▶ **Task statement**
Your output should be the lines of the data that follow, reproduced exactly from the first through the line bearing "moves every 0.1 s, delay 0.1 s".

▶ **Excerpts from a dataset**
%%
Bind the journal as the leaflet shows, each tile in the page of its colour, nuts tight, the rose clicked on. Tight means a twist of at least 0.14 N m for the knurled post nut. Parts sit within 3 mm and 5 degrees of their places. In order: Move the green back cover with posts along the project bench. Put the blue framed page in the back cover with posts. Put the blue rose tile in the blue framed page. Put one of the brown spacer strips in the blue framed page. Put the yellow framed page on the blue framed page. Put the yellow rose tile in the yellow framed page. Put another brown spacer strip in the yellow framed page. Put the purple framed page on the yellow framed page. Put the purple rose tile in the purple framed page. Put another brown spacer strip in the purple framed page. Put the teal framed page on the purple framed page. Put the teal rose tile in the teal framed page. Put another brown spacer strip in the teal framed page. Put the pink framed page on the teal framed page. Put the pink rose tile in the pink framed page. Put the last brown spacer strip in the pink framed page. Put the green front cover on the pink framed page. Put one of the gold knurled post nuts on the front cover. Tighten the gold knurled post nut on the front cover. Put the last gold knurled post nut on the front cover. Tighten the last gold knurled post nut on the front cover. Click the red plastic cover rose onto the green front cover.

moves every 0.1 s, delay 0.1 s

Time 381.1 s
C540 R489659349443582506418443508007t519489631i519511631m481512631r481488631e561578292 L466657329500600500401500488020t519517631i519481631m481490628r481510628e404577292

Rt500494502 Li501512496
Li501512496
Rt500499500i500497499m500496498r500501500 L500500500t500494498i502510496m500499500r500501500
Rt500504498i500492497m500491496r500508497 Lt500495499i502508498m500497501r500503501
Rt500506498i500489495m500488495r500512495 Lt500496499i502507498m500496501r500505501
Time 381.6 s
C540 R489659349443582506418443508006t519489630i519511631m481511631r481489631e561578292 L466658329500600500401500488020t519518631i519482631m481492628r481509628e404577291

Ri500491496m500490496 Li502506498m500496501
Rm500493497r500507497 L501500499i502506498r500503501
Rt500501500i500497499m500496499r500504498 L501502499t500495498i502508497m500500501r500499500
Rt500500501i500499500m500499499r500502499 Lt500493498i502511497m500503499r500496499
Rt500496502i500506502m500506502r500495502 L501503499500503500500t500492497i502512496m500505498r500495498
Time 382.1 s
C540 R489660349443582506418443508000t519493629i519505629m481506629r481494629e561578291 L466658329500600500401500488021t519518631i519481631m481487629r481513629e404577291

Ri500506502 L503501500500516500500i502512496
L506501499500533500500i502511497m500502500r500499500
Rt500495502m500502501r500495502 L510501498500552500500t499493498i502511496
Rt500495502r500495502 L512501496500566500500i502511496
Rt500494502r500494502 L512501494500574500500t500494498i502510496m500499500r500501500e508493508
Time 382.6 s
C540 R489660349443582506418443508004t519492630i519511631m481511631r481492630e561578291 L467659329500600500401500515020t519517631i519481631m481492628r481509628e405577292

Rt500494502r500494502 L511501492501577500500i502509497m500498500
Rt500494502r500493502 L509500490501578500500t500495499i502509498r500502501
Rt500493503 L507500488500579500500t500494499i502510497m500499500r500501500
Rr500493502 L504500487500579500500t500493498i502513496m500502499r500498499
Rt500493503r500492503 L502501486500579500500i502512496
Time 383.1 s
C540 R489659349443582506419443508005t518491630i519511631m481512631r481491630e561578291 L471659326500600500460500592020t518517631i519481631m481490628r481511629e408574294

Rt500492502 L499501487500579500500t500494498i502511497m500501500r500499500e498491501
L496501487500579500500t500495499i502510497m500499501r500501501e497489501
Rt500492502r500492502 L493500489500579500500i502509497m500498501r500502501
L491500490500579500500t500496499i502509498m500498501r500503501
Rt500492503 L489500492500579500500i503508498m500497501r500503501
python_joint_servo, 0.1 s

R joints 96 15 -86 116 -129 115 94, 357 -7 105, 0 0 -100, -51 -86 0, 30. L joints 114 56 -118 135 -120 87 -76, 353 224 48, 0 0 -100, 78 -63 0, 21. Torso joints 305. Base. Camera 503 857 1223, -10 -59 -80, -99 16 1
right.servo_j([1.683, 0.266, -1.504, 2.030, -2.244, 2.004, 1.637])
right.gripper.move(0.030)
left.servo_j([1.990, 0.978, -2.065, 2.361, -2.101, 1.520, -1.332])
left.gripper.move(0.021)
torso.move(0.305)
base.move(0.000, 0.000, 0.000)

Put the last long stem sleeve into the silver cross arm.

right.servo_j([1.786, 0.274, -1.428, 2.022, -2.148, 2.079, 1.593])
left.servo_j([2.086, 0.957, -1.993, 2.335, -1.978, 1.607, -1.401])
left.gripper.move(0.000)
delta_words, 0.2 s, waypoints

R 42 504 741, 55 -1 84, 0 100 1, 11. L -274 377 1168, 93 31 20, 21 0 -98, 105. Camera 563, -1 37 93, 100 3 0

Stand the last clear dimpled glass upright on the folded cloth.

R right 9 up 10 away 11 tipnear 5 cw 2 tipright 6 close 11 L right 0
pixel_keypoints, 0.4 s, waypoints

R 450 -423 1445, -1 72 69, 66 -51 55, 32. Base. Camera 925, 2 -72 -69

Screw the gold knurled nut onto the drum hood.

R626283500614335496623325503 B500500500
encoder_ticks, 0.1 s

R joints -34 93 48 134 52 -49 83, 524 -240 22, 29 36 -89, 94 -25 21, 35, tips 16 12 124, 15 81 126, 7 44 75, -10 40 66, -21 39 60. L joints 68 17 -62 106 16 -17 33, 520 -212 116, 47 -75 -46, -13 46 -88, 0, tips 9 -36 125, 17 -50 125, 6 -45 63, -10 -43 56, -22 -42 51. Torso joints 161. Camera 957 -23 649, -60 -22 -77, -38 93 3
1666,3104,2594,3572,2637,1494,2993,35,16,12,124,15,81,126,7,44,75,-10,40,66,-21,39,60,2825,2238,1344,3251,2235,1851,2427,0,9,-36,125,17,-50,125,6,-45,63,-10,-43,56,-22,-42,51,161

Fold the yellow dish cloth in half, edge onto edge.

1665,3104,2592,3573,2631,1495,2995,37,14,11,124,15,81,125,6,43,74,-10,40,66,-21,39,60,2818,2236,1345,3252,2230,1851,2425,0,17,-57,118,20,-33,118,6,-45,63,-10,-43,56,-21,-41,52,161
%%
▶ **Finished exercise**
Bind the journal as the leaflet shows, each tile in the page of its colour, nuts tight, the rose clicked on. Tight means a twist of at least 0.14 N m for the knurled post nut. Parts sit within 3 mm and 5 degrees of their places. In order: Move the green back cover with posts along the project bench. Put the blue framed page in the back cover with posts. Put the blue rose tile in the blue framed page. Put one of the brown spacer strips in the blue framed page. Put the yellow framed page on the blue framed page. Put the yellow rose tile in the yellow framed page. Put another brown spacer strip in the yellow framed page. Put the purple framed page on the yellow framed page. Put the purple rose tile in the purple framed page. Put another brown spacer strip in the purple framed page. Put the teal framed page on the purple framed page. Put the teal rose tile in the teal framed page. Put another brown spacer strip in the teal framed page. Put the pink framed page on the teal framed page. Put the pink rose tile in the pink framed page. Put the last brown spacer strip in the pink framed page. Put the green front cover on the pink framed page. Put one of the gold knurled post nuts on the front cover. Tighten the gold knurled post nut on the front cover. Put the last gold knurled post nut on the front cover. Tighten the last gold knurled post nut on the front cover. Click the red plastic cover rose onto the green front cover.

moves every 0.1 s, delay 0.1 s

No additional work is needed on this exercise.